QueryNLQ: the SQLGeneration agent writes SQL → sqlglot parses and validates the AST → SQLAlchemy executes in a read-only transaction → SQLReviewer agent checks logical correctness. The agent is never the last step before execution. Deterministic code always gets the final say on safety.
Marketing Engine: the Creative Director agent selects an archetype and writes copy → six deterministic engines handle vision analysis, overlay policy, typography, template composition, and rendering → the Quality Auditor agent evaluates the output. Agents make creative decisions. Engines execute them with pixel-level precision. The renderer has zero AI.
The pattern: agent generates → function validates → function executes. Never let an agent be the last gate before a side effect.
Bounded revision loops with restricted vocabularies
Open-ended “improve until perfect” loops are a production hazard. Every system that uses agent feedback needs hard bounds and constrained output.
Marketing Engine: the Quality Auditor can return exactly four fix types — APPROVE, REWRITE_HEADLINE, REGENERATE_IMAGE, ESCALATE_OVERLAY. Not “make the font bigger” or “try a different shade of blue.” Four verbs that the pipeline knows how to execute. Maximum two revision cycles, then ship the best attempt.
QueryNLQ: the self-correcting SQL loop (generate → verify → review → regenerate) runs a maximum of three times per task. A LoopDetectionManager tracks per-agent visit counts. If any agent runs too many times, the system breaks the loop and asks the user to rephrase. No infinite cycles.
The pattern: constrain the agent’s output to actions the system can execute. Set a hard ceiling on iterations. Make the exit condition deterministic, not agent-decided.
AI services are not agents
This distinction tripped me up early. Kaiwa uses Azure Speech SDK for voice transcription, Azure Document Intelligence for receipt OCR, and pgvector for personality embeddings. These are AI-powered, but they’re not agents — they’re deterministic API calls. Same input, same output, no reasoning.
Kaiwa’s voice profile feature records a user answering personality questions, transcribes with Azure Speech SDK, then extracts traits deterministically from the structured text. The voice audio never goes to an LLM. The transcription is a stateless service call. The trait extraction is parsing, not reasoning.
Bill splitting works the same way: Azure Document Intelligence extracts line items from a receipt photo (AI service), then deterministic code splits the total across diners and calculates tax per person (arithmetic).
The test: does the service maintain state, reason about context, or make judgment calls? If no, it’s an API call, not an agent. Treat it like any other external service — validate inputs, handle errors, cache where possible.
The One Rule
If you’re writing a prompt that says “always output exactly this format” and you’re frustrated when it sometimes doesn’t — that’s a function, not an agent. Move the formatting to deterministic code and let the agent focus on the decision.

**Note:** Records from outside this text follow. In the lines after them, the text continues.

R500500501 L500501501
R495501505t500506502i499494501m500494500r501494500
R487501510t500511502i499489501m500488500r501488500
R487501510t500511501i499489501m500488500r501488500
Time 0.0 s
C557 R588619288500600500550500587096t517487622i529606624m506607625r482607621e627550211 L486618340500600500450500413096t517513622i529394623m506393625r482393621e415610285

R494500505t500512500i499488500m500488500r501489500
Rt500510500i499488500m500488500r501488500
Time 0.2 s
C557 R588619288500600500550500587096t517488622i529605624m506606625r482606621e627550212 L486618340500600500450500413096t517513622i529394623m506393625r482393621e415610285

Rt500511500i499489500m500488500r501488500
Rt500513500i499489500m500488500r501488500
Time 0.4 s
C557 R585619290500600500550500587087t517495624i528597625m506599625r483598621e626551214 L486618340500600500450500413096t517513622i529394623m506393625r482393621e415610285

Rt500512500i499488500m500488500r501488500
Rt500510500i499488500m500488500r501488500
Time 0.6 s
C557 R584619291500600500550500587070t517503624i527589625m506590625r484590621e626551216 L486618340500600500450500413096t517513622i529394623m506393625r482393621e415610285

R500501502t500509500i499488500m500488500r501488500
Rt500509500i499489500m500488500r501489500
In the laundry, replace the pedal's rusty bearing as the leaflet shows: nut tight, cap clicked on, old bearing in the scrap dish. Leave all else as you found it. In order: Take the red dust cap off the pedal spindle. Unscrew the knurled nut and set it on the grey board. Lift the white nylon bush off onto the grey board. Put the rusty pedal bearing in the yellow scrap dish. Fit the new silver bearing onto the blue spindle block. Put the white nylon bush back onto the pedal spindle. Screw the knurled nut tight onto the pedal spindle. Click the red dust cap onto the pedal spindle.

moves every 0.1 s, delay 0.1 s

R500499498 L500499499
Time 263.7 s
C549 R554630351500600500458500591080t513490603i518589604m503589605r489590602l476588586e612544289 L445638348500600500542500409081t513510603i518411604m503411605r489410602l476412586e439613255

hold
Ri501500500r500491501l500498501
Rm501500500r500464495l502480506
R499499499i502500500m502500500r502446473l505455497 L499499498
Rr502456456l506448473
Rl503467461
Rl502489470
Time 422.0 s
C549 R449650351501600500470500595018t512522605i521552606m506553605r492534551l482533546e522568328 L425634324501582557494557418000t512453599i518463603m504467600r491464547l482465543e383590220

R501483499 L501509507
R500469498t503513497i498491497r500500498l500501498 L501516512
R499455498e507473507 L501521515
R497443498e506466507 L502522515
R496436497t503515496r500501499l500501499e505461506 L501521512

Across three production systems — 14 agents in QueryNLQ, 3 agents and 6 engines in the Marketing Engine, one LLM integration in Kaiwa — the boundary always falls in the same place. Agents own meaning: intent, creativity, judgment, perceptual evaluation. Deterministic code owns execution: validation, rendering, payments, scheduling, safety.
The most reliable parts of all three systems are the parts with zero AI in them.